この場合、「加入者資格喪失届」を金融機関(運営管理機関)に提出することになります。その際の喪失理由は「運用指図者となるため」を選んでください。これで今後の掛金の拠出は必要なくなり、今ある残高を運用するのみということになります。拠出停止後、再就職された際などは、拠出を再開することもできます。

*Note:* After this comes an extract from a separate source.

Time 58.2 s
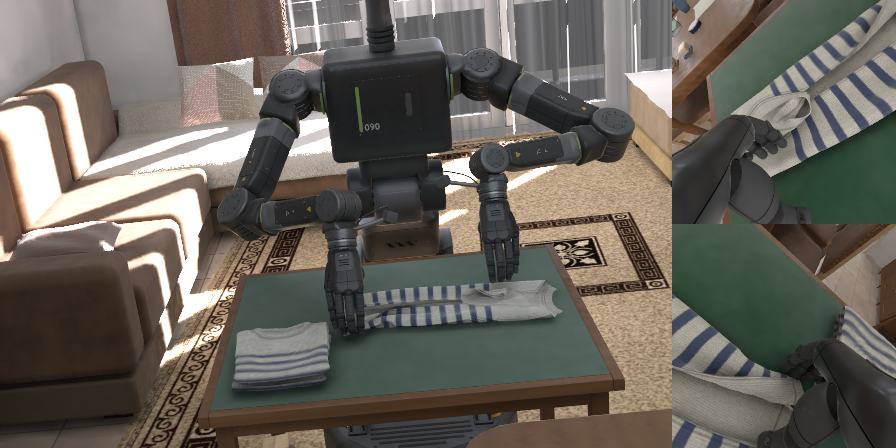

よって、掛金の拠出を停止し、それまでの拠出分を運用する「運用指図者」という選択が今回のご相談者には合っているかもしれません。ただし、運用指図者の場合、手数料を意識する必要があります。金融機関によって異なりますが月額66円~数百円の手数料が生じます。よって、その手数料に負けないだけの運用を行いたいところです。安全性重視でリターンが低い運用をしていますと、手数料分の残高が減ることになるので、その点注意してください。
参照:「加入者資格喪失届」

まとめ

今回のご相談に対するポイントをまとめると以下のようになります。

iDeCoやNISA制度が現在注目されています。特に税制メリットがあるということから、投資の知識や経験が少ない方が始めるケースも多いようです。NISAはいつでも売却・換金できますが、今回紹介しましたように、iDeCoは途中で引き出すことが原則できません。今後のライフプランをじっくり検討し、無理のない範囲で上手に付き合ってください。